Barrett had voiced approval during the hearing of the Supreme Court’s decision in Brown v. Board of Education that ended segregation, saying that it was not in danger of being at issue before her as a justice because of the unlikelihood that a state or Congress would pass a law to return to segregation.

But she declined to answer when Coons pressed her about the Supreme Court’s decision in Griswold v. Connecticut, that married couples had a right to privacy in the use of contraceptives. Other nominees to the Supreme Court discussed that case, Coons said, which forms a basis for later decisions on abortion rights and LGBT rights.
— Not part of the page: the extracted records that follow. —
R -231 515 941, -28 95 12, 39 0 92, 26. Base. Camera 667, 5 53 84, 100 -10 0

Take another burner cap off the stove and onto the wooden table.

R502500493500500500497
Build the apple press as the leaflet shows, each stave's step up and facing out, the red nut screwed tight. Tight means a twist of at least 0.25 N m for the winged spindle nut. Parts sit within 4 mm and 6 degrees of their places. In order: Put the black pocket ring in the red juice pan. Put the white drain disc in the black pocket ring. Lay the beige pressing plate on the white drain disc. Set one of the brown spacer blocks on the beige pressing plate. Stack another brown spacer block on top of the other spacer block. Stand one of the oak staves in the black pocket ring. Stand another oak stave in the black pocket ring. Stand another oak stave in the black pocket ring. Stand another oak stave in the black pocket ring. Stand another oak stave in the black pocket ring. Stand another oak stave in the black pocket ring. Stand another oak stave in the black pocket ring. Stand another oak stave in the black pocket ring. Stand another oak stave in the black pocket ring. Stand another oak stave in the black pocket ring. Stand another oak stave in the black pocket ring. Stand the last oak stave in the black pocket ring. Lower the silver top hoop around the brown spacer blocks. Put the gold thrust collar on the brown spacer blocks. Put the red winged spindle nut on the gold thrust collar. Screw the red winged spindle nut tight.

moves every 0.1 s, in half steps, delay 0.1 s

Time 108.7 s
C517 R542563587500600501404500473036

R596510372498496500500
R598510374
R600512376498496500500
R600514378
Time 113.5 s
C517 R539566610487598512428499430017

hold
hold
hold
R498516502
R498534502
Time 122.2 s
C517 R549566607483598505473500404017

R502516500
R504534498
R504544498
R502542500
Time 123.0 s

Barrett did not answer even though she said that “Griswold is very, very, very, very, very, very unlikely to go anywhere” because “a state legislature would have to pass a law prohibiting the use of birth control, which seems, you know, shockingly unlikely.”
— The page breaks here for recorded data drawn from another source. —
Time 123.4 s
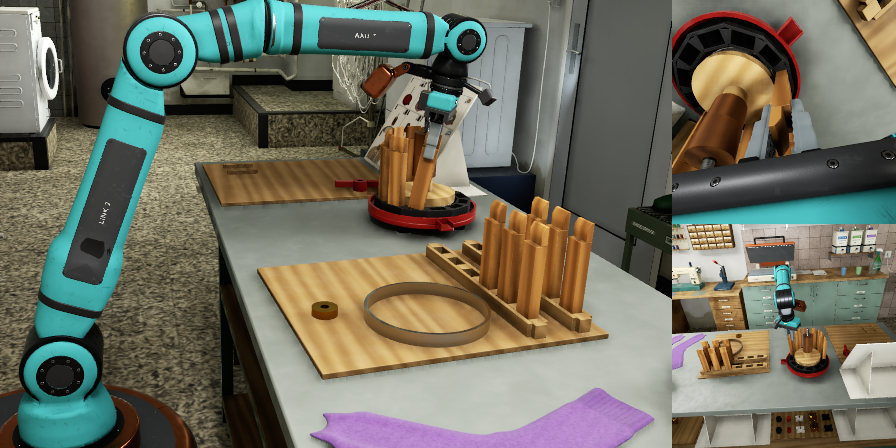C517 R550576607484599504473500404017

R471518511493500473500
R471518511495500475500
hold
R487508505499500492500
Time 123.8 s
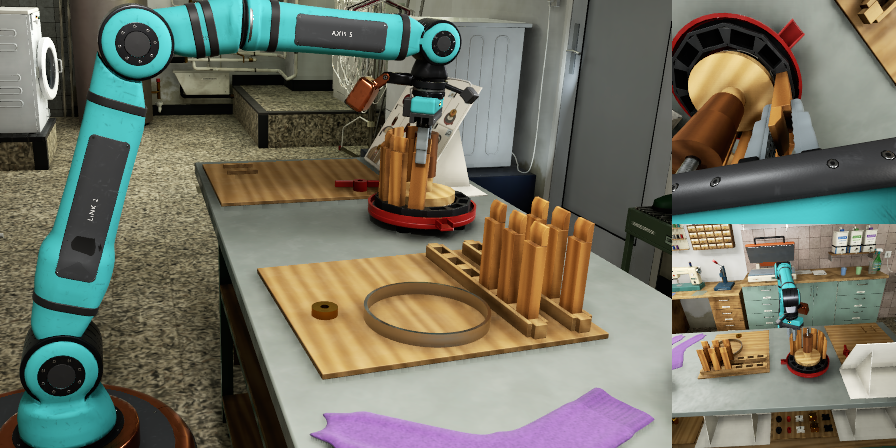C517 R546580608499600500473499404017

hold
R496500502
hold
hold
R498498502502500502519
“So I think that it’s an academic question that wouldn’t arise, but it’s something that I can’t opine on, particularly because it does lie at the base of substantive due process doctrine, which is something that continues to be litigated in courts today,” Barrett said.

California Democratic Sen. Dianne Feinstein asked Barrett if she agrees with originalists who say that the Medicare program is unconstitutional.
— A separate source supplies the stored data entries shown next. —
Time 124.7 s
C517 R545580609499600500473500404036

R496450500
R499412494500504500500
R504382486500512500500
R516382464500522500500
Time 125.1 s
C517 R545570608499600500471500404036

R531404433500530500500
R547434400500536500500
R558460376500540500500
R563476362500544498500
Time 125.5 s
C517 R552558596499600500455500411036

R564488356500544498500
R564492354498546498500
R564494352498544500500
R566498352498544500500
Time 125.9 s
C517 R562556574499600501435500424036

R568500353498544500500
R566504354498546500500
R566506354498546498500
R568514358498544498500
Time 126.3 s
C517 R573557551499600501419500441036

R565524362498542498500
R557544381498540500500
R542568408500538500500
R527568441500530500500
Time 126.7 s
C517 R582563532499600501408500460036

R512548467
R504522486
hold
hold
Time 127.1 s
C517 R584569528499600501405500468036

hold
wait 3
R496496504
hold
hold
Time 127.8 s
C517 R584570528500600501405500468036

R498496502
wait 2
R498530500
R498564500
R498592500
“I can’t answer that question in the abstract, you know, because as we’ve talked about, the no hints, no forecasts, no previews rule. I also don’t know what the arguments would be,” Barrett said. “But, if I did consider it, it would be in the context of an actual case or controversy.”

Connecticut Democratic Sen. Richard Blumenthal asked Barrett if she believes that human beings cause global warming.

“I don’t think that my views on global warming or climate change are relevant to the job I would do as a judge, nor do I feel like I have views that are informed enough and I haven’t studied scientific data,” Barrett replied.

When Harris asked about voting discrimination, Barrett replied: “I’m not going to express an opinion because these are very charged issues. They have been litigated in the courts and so I will not engage on that question.”

And Vermont Democratic Sen. Patrick J. Leahy got Barrett to agree that nobody is above the law in America, then asked her if a president has “an absolute right to pardon himself for a crime.”

Barrett didn’t answer. “That question may or may not arise, but it is one that calls for a legal analysis of what the scope of the pardon power is. So because it would be opining on an open question when I haven’t gone through the judicial process to decide, it’s not one in which I can offer a view,” Barrett said.

Democrats pressed Barrett on her evasions, but not too aggressively. President Donald Trump’s nominee remained unflappable for the two-day stretch before the committee. Republicans plan a committee vote Oct. 22, followed quickly by a confirmation vote on the Senate floor before the Nov. 3 election.

Speaking to reporters after the hearing, Judiciary Chairman Lindsey Graham of South Carolina said Barrett “was the most forthcoming of anybody I’ve seen,” compared with four previous Supreme Court confirmations he attended as a committee member.

“She talked about originalism, and always said when a case in controversy is still under litigation I can’t go there, but I thought she really did explain what makes her tick as a judge, and I don’t see how I could get much more out of her appropriately,” Graham said.

“I think you saw somebody, whether you agree with or not, was very capable in terms of her intellect and had a good disposition,” Graham said. “That doesn’t mean you’ll vote for her, but I was proud of the performance she gave in terms of showcasing who she is under very difficult circumstances.”

Michael Macagnone contributed to this story.